4:48 pm • 13 February 2013
[…] Most men tolerate life without grumbling too much and believe thus in the value of existence, but precisely because everyone wills himself alone and stands his ground alone, and does not step out of himself as do those exceptional men, everything extrapersonal escapes his notice entirely, or seems at the most a faint shadow. Thus the value of life for ordinary, everyday man is based only on his taking himself to be more important than the world. The great lack of fantasy from which he suffers keeps him from being able to empathize with other beings, and he therefore participates in their vicissitudes and suffering as little as possible. On the other hand, whoever would be truly able to participate in it would have to despair about the value of life; if he were able to grasp and feel mankind’s overall consciousness in himself, he would collapse with a curse against existence - for mankind, as a whole, has no goals, and consequently, considering the whole affair, man cannot find his comfort and support in it, but rather his despair. If, in everything he does, he considers the ultimate aimlessness of men, his own activity acquires the character of squandering in his eyes. But to feel squandered as mankind (and not just as an individual), as we see the single blossom squandered by nature, is a feeling above all feelings.

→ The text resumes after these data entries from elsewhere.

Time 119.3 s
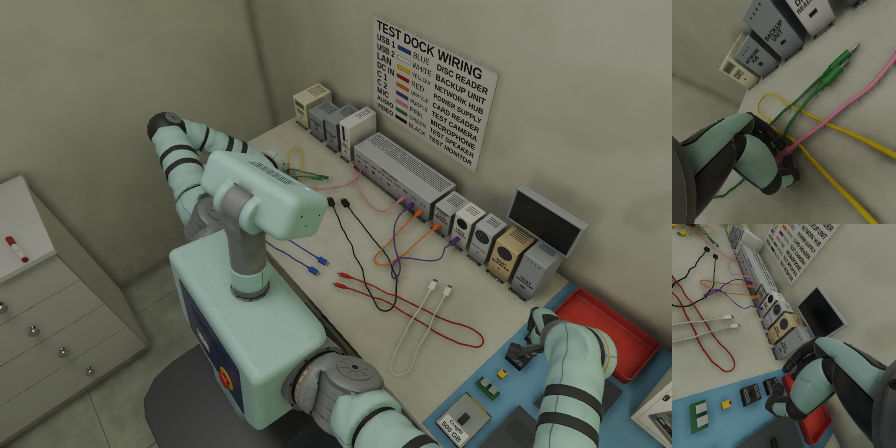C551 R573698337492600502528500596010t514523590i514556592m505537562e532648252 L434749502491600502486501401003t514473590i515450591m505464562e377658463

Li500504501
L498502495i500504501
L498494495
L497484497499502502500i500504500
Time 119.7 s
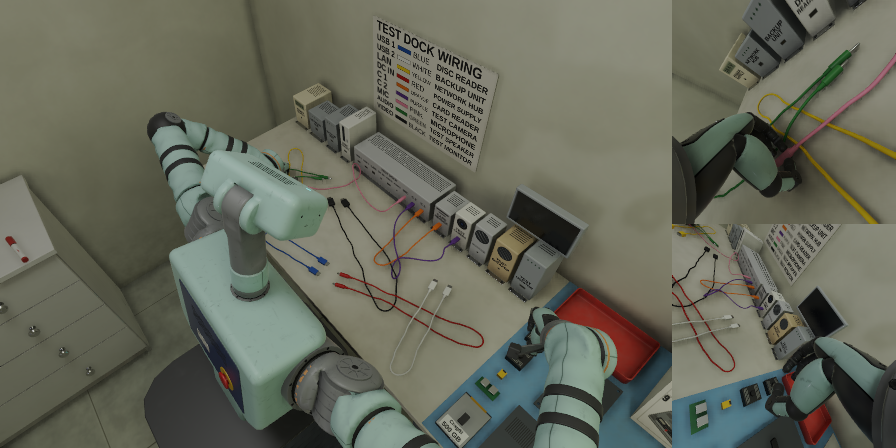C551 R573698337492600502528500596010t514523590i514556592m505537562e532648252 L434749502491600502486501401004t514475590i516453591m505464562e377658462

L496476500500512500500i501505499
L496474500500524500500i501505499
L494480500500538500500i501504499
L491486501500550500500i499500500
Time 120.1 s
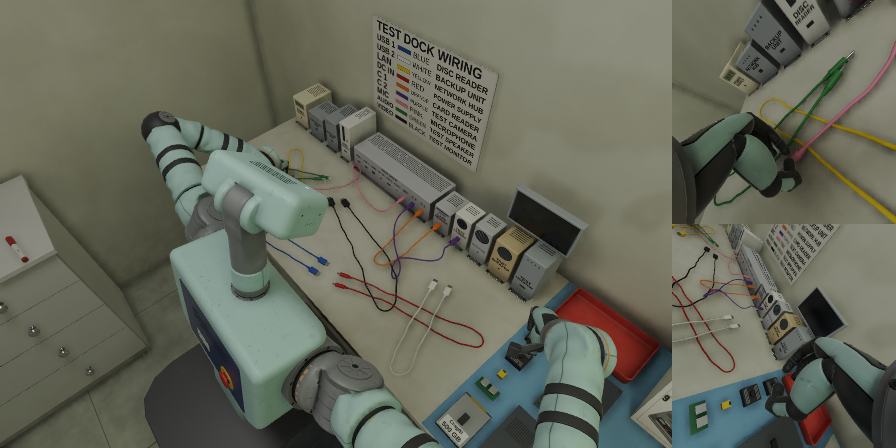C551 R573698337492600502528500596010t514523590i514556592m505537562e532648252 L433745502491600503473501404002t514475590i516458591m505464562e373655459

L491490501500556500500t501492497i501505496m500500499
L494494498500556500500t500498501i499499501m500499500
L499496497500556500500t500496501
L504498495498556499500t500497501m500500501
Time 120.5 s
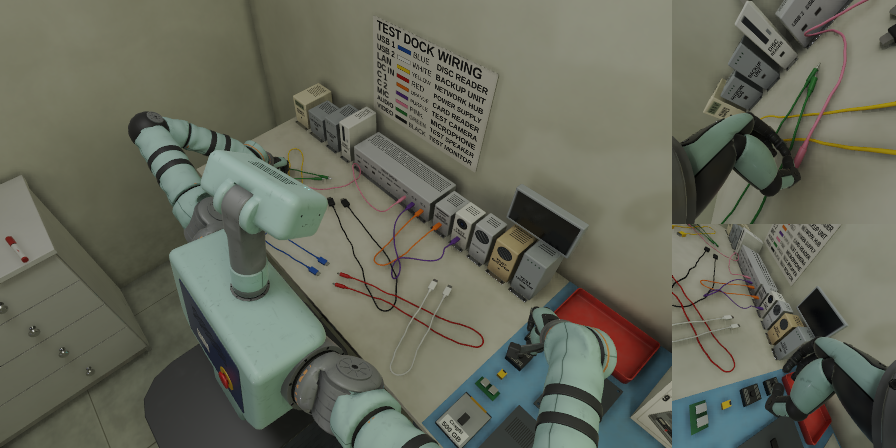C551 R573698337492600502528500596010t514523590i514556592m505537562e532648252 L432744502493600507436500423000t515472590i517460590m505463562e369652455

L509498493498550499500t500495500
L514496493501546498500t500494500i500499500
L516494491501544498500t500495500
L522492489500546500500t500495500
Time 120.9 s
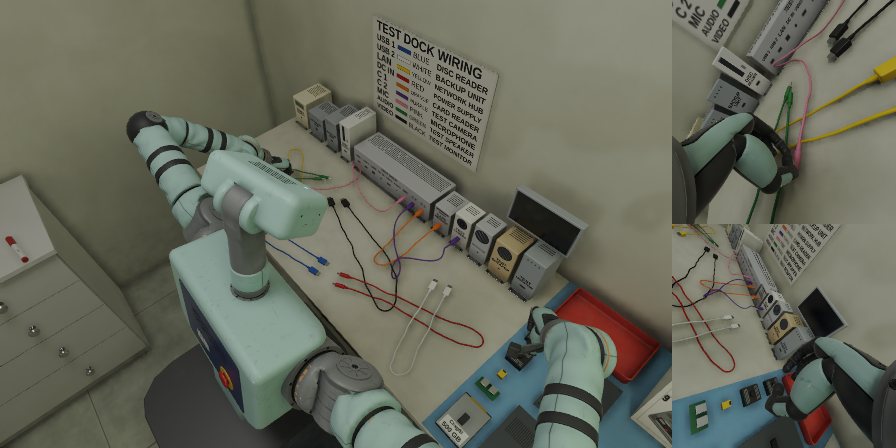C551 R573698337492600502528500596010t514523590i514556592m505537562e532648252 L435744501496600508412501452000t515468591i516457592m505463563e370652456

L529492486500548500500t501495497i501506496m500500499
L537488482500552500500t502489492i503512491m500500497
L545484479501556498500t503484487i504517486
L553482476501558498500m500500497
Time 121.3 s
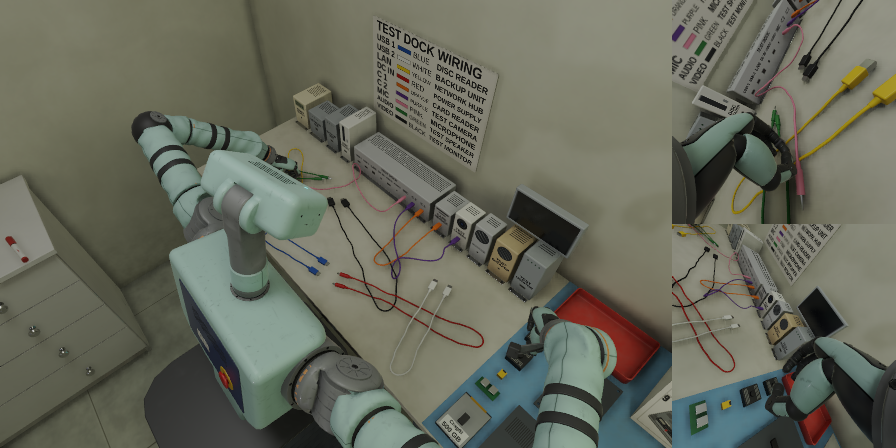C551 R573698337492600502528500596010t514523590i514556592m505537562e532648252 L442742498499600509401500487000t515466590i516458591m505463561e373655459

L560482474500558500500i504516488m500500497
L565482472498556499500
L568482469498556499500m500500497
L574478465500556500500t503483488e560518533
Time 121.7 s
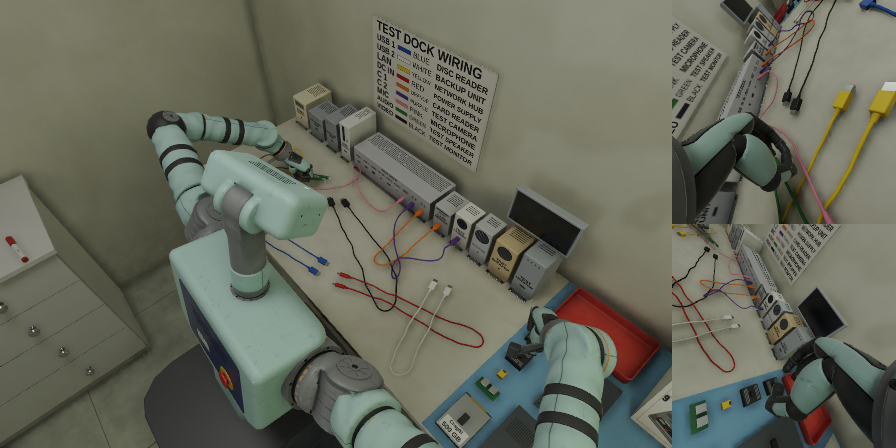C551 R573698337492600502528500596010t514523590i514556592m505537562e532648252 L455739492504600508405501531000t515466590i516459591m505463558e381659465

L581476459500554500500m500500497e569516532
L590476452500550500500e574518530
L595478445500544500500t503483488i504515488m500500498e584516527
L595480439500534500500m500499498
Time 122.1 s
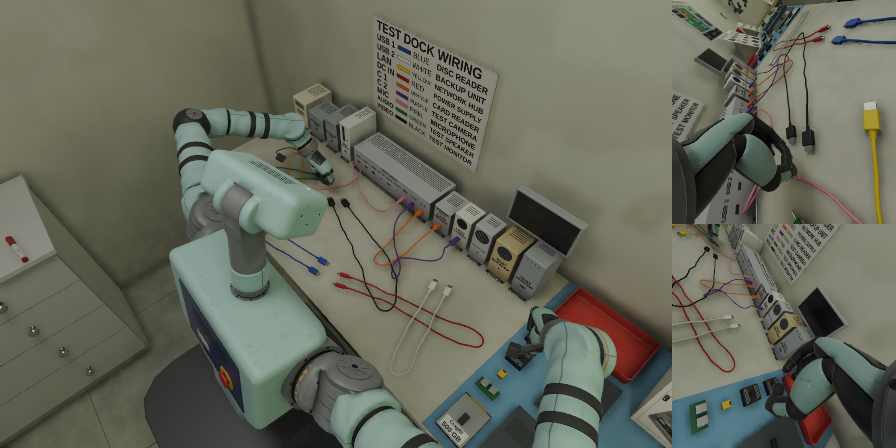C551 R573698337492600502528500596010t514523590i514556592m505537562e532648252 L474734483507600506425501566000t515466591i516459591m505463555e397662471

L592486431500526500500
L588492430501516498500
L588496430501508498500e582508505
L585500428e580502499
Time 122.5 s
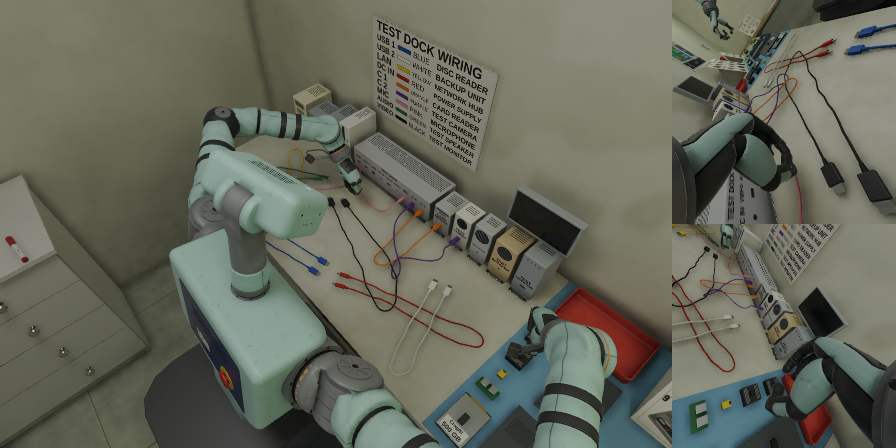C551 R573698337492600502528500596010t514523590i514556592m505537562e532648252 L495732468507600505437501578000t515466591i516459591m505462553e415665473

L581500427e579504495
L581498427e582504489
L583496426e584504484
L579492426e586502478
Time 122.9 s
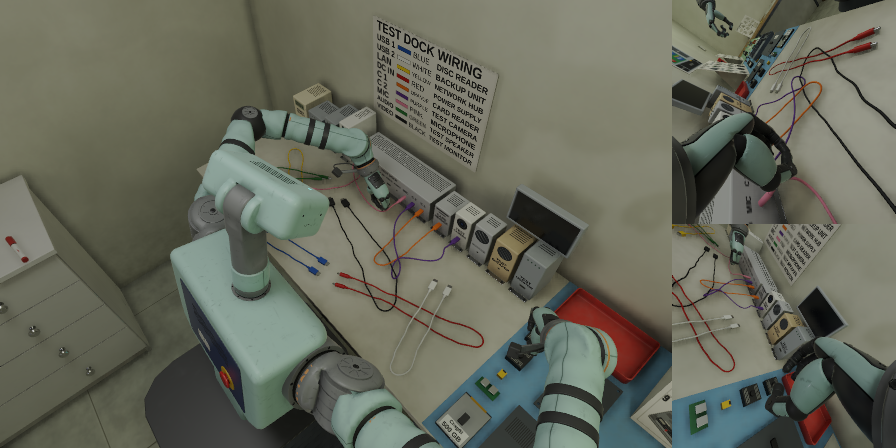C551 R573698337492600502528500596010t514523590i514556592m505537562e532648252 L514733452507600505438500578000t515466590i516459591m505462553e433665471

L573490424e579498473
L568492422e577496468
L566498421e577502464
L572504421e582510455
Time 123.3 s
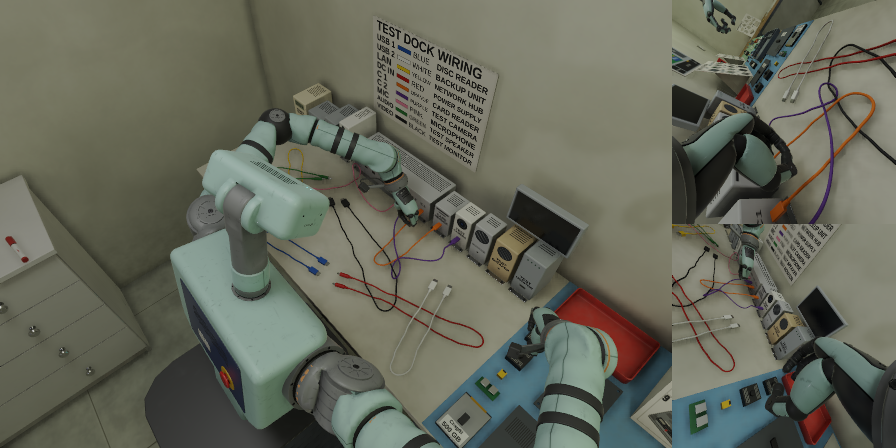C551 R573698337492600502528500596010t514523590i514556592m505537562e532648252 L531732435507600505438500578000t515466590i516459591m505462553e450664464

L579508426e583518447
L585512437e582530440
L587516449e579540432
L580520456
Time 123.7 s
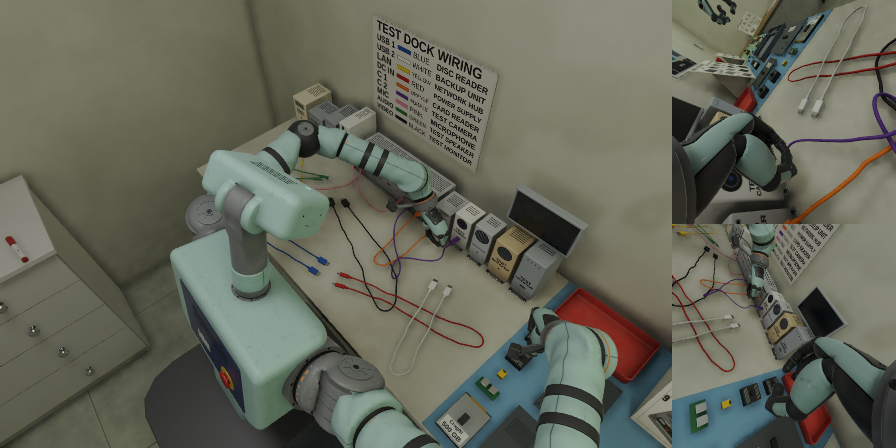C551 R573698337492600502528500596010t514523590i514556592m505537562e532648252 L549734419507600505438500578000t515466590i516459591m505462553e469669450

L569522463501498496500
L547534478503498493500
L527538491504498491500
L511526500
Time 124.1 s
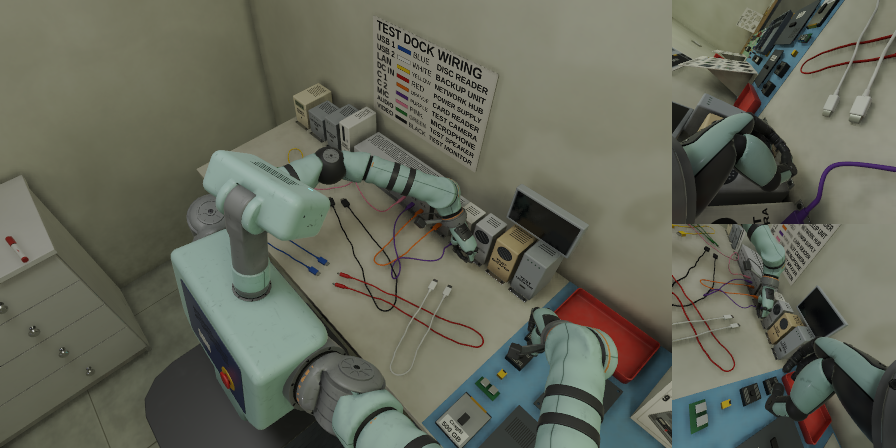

Nietzsche, Human, All to Human, Aphorism 33: Error about life necessary for life.
3:42 pm • 29 January 2013
[…] The admirers of forms [artists and aesthetes, as opposed to scientists], with their standard of beauty and sublimity, will, to be sure, have good reason to mock at first, when esteem for humble truths and the scientific spirit first comes to rule, but only because either their eye has not yet been opened to the charm of the simplest form, or because men raised in that spirit have not yet been fully and inwardly permeated by it, so that they continue thoughtlessly to imitate old forms (and poorly, too, like someone who no longer really cares about the matter). Previously, the mind was not obliged to think rigorously; its importance lays in spinning out symbols and forms. That has changed; that importance of symbols has become the sign of lower culture. Just as our arts are becoming ever more intellectual and our senses more spiritual - to the eye of older times uglier, perhaps, but only because it is unable to see how the realm of internal, spiritual beauty is continually deepening and expanding, and to what extent a glance full of intelligence can mean more to all of us now than the most beautiful human body and the most sublime edifice.
Nietzsche, Aphorism 3, “Human, All too Human”
4:41 am • 23 January 2013
"A doctor defines a patient’s illness in part by looking at symptoms. A biographer (who is by no means a doctor and certainly not a therapist) defines the subject’s nature by looking at what the mind brings to the surface and transforms into language. What I like to call ‘literary psychology’ is the only kind of psychology a biographer can practice, for there’s no question of putting his subject on the couch—as critics of biography and the psychological approach claim. A biographer is merely someone looking at evidence—circumstantial, psychological, documentary. We must remember that human beings are psychological entities as well as physical; and that above all, in biography, we are watching their imagination of themselves."